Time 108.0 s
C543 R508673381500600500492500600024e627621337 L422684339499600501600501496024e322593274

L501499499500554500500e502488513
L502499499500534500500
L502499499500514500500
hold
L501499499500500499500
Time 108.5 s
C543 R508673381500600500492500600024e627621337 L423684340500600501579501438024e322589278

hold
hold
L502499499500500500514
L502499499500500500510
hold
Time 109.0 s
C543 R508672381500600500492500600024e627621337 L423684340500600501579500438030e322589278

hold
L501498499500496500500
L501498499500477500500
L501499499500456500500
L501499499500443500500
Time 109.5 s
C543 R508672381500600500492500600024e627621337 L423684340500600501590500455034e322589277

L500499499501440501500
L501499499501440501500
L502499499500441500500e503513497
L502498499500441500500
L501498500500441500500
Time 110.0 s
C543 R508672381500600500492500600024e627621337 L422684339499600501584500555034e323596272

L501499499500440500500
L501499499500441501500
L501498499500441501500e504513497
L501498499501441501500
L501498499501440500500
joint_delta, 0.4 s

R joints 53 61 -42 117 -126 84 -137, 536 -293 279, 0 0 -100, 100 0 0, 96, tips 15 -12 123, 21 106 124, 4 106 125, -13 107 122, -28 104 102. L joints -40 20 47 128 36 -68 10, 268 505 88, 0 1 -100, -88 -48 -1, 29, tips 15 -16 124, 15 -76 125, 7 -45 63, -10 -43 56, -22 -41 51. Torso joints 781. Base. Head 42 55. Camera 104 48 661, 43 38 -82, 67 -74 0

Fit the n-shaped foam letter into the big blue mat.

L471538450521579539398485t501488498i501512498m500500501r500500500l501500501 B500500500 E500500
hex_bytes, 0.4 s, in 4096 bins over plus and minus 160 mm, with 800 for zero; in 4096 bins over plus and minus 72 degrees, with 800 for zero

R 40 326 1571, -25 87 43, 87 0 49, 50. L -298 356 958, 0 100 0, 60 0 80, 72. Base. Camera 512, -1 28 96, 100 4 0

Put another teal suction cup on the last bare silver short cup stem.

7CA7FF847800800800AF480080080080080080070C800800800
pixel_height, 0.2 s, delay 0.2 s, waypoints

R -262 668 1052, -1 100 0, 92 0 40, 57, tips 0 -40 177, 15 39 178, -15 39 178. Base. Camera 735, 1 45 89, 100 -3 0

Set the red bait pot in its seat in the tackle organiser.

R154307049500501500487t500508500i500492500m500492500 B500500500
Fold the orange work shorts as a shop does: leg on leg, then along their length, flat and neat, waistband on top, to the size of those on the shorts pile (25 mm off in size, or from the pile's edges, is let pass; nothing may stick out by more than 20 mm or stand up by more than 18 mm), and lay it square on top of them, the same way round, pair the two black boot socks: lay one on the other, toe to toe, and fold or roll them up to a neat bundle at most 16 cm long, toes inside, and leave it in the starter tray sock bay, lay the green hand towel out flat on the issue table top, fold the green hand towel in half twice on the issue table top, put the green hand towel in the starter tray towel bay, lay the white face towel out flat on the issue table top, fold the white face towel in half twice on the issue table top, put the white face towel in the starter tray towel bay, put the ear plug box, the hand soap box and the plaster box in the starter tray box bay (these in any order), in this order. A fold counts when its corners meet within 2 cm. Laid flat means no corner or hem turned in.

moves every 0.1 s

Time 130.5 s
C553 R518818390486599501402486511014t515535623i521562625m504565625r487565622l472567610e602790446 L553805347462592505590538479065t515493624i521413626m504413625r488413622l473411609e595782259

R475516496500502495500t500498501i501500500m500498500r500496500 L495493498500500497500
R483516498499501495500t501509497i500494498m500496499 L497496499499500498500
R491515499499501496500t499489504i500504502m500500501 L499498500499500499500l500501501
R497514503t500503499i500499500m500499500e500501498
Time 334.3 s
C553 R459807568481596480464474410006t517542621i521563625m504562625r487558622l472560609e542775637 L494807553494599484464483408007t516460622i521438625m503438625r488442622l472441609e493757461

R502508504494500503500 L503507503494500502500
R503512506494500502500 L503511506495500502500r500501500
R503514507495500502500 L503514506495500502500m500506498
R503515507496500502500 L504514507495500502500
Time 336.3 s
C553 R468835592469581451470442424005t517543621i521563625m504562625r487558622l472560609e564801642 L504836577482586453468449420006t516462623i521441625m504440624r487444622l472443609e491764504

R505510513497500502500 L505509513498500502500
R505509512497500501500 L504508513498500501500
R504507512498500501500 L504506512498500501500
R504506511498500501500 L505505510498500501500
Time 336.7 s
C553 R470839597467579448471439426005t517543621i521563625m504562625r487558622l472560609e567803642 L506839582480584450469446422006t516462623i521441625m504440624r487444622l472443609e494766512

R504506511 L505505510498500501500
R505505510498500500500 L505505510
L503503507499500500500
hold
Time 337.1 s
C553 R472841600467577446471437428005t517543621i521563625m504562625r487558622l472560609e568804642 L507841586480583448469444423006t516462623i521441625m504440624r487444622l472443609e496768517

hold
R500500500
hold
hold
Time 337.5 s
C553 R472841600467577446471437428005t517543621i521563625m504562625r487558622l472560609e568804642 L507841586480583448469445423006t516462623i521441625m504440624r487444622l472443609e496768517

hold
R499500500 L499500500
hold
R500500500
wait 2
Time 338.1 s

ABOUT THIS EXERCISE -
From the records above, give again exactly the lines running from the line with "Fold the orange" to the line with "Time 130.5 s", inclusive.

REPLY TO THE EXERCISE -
Fold the orange work shorts as a shop does: leg on leg, then along their length, flat and neat, waistband on top, to the size of those on the shorts pile (25 mm off in size, or from the pile's edges, is let pass; nothing may stick out by more than 20 mm or stand up by more than 18 mm), and lay it square on top of them, the same way round, pair the two black boot socks: lay one on the other, toe to toe, and fold or roll them up to a neat bundle at most 16 cm long, toes inside, and leave it in the starter tray sock bay, lay the green hand towel out flat on the issue table top, fold the green hand towel in half twice on the issue table top, put the green hand towel in the starter tray towel bay, lay the white face towel out flat on the issue table top, fold the white face towel in half twice on the issue table top, put the white face towel in the starter tray towel bay, put the ear plug box, the hand soap box and the plaster box in the starter tray box bay (these in any order), in this order. A fold counts when its corners meet within 2 cm. Laid flat means no corner or hem turned in.

moves every 0.1 s

Time 130.5 s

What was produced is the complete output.